Les ennemis d’hier s’entendent désormais et les pays qui se battaient,ne se battent plus, ou, du moins, plus de la même manière. Laguerre est devenue économique, plus cachée, plus discrète, et pourtant,nous le savons, elle laisse chaque année son lot de victimes.
Si dans certains pays d’Afrique, du fait de la spéculation sur le prix du blé et des matières premières, des hommes et des femmes sont condamnés à mourir de faim, nous savons aussi que dans nos pays si riches (20% de la population mondiale !), un certain nombre de personnes connaissent la pauvreté, voire la grande pauvreté. Je suis ainsi frappé chaque année de constater au niveau du presbytère Saint-Porchaire que de plus en plus de personnes demandent des aliments de première nécessité. De plus en plus de personnes nous confient qu’elles ne mangent pas à leur faim, qu’elles ne sont pas bien chauffées et qu’elles vont passer l’hiver avec parfois pour certaines d’entre-elles une température de leur appartement, de leur maison voisinant les 5° !
Oui, le combat est différent aujourd’hui, mais il me semble que ce qui animait les membres du Réseau Renard, à savoir l’esprit de résistance,devrait nous animer.
Aujourd’hui, on ne parle plus de « résistance », on parle « d’indignation», et j’avoue être extrêmement favorable à ce mouvement des indignés regrettant cependant que certains mouvements d’extrême gauche s’emparent de ce combat le politisant et en pervertissant l’intuition première.
S’indigner, ce titre de livre bien connu d’Hessel, est là pour rappeler ce que je disais tout à l’heure : tout n’est pas acceptable, et un Chrétien se doit d’être indigné.
Lorsque j’ai été ordonné prêtre, mon évêque m’a dit : « Patrice, un prêtre est un homme blessé, blessé par l’injustice, blessé par le malheur que traversent les autres, blessé par la souffrance de ceux et celles qu’il rencontre. Demeure à jamais blessé, ne te blinde pas. »
Je n’ai jamais oublié cette parole, mais les blessures que nous recevons tous, loin de nous affaiblir, doivent nous rendre plus fort et nous donner envie de changer le monde.

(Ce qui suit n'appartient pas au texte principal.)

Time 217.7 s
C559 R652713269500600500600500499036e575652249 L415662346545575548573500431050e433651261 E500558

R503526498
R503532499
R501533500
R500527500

Le message du Christ est clair : le monde doit changer, et les hommes doivent cesser de se battre, ils doivent s’entendre.
Le Christ n’a jamais cessé de prêcher l’amour, l’entente entre les personnes, nous invitant à chercher le sens de notre vie au-delà de nous même, comme l’ont fait les membres du Réseau Renard prêts à donner leur vie pour une cause supérieure à eux-mêmes. Ces drapeaux en sont les témoins, ce pour quoi ils sont morts ne les concernait pas seulement à titre individuel, car elle concernait toute la France.

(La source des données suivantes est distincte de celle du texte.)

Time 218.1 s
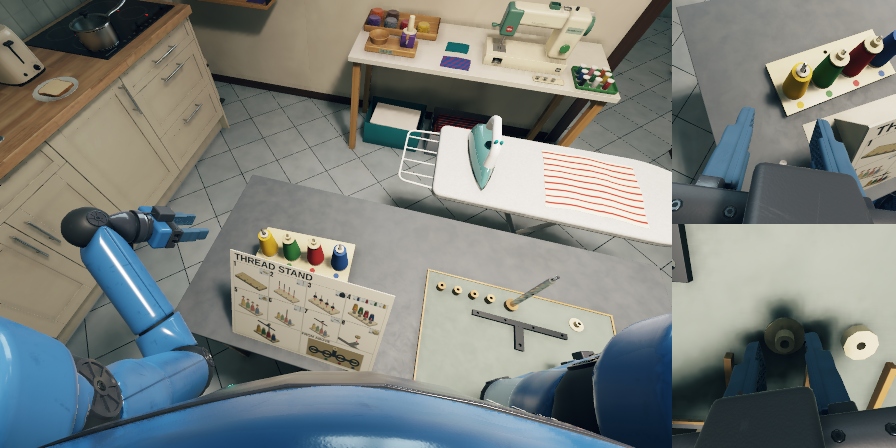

Aujourd’hui, en 2011, il me semble que nous pouvons prier pour que cet esprit de résistance demeure vivant en l’homme, que nous n’acceptions jamais de nous résigner contre l’injustice, contre le mal, contrela guerre.

Résister, s’indigner constituent à mes yeux deux actions qui font de nous tous des artisans de paix
HOMELIE DU PERE GOURRIER
Samedi 3 Décembre 2011
Messe commémorative du Réseau Renard
en l’église Saint-Porchaire
Chaque 3 décembre est célébrée, à Saint-Porchaire, une messe pour le résean Renard suivie d’une cérémonie au cimetière de Chilvert. Cette année ce sera le lundi 3 décembre 2012.